特に皇都や地方の都市においてはその傾向が強い。
「〈皇国〉は幸いにも宗教の先鋭化はそれほど酷くないからな、それこそ諸将時代の帯念一揆位だ」
 諸将時代に農村地帯の一部が寺社の扇動を受け、搾取の象徴として将家やその御用商人を追い出し、自治体制を作り出そうとした事があった。当時の僧侶は知識階級であり、同時に農村においては庄屋たちと並び、慣習法の裁定者でもあった。
だが、彼らは一揆の軍勢と結びつき、独自の武装勢力を作り出そうとしたのであった。
 結局は内政の行き詰まりと将家の鎮圧によって叩き潰されたのであるが、略奪にあった商人や将家達にとってはある種の衝撃であった。特に現在まで伝統的に残っている農村に自治権を与える五将家のやり方はこの衝撃的な武装勢力との戦いを糧としたものであると言われている。
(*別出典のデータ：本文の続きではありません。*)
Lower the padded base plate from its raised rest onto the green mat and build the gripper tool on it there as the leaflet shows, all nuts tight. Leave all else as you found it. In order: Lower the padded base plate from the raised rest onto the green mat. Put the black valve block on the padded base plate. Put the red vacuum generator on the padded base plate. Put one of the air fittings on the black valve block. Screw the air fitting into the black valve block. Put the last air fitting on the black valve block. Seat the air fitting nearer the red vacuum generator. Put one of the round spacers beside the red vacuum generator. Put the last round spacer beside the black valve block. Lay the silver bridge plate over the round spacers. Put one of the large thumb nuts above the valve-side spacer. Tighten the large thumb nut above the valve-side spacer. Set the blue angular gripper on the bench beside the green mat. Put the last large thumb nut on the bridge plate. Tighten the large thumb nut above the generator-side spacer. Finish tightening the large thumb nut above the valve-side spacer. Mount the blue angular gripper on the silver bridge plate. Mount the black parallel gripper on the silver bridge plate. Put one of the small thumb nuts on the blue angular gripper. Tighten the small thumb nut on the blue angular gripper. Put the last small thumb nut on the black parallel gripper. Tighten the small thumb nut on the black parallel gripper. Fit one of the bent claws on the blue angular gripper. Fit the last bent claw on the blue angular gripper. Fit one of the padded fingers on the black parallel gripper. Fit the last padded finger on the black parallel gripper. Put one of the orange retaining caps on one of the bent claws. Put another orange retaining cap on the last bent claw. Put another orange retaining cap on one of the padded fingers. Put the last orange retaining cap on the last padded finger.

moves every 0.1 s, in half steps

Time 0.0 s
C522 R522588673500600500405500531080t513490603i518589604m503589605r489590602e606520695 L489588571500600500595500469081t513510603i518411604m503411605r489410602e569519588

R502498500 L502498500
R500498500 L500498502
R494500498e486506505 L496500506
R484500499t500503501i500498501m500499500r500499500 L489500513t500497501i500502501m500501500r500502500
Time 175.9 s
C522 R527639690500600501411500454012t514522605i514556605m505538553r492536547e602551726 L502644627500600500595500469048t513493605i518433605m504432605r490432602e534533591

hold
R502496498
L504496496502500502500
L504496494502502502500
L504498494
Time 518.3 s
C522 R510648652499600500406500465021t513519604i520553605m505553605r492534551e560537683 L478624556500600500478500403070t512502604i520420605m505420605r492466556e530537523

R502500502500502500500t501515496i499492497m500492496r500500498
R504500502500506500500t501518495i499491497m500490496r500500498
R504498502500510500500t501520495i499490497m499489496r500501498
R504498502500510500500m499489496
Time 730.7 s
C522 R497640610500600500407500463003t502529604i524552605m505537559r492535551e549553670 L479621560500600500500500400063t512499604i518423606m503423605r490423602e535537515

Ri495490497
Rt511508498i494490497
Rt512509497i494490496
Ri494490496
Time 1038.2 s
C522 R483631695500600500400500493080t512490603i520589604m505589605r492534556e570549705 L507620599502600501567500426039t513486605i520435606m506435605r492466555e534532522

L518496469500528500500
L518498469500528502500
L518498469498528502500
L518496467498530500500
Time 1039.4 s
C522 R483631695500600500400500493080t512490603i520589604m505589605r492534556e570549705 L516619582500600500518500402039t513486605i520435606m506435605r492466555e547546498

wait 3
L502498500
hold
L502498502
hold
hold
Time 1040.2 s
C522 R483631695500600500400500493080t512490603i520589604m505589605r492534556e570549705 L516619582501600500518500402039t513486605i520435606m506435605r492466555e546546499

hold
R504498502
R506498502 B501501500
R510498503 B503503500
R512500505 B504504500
「だが、この宗教純化運動も最初は決して悪いものではなかった。
そもそもの発端は“信仰帝”と呼ばれるウィリテリウス二世の治世に起きた――皮肉な事に、な」

「悪い事ではなかった――ですか?」
 眉を顰めた碧に葵は頷いてみせた。
「あぁ、なぜならば当時、〈帝国〉国教として独立した権力を持っていた拝石教の組織は深刻な腐敗・綱紀の紊乱によって民心が離れつつあったからだ。
学問僧であったジュガヴィリヌスの主導で教団上層部の体制刷新、腐敗の是正を掲げていた――が、五年後には失脚し、破門された。
教団の腐敗は糾される事は殆どなく、民衆の不満は高まって行った」

「あぁ・・・・・・そこで導術士が出てくるわけですね」
碧は痛ましそうに顔を曇らせた。彼女にとっても導術士は日常の者達である。

「あぁ、その通りだ。〈帝国〉における導術士は各部族の中で狩猟前の占術や離れた親族の無事を知るなどと導術を利用した“呪術”によって部族社会の中で一種の特権的な地位を得ていた。
〈帝国〉もそもそもは騎馬民族の〈聯合帝国〉が母体であり、西方諸侯領の下層・中層階級の大半は〈帝国〉本領の影響を受けていても一般住民の大半は異民族達だ。
こうした土着の呪術師は結構な数がおり、五百年を経た社会の中でも相応の位置づけに居た。不満を持った民衆は――とくに〈帝国〉本領からの移民達を中心とした拝石教を奉じている下層民の一部は、導術士達を異端者として駆り立てはじめた」

「――殺したの?」

「〈帝国〉を、そしてこの手の行為を擁護するわけではないが、
導術士に対する不信からくる虐殺は〈皇国〉の把握する(大協約)世界の国ではどこでも引き起こされている。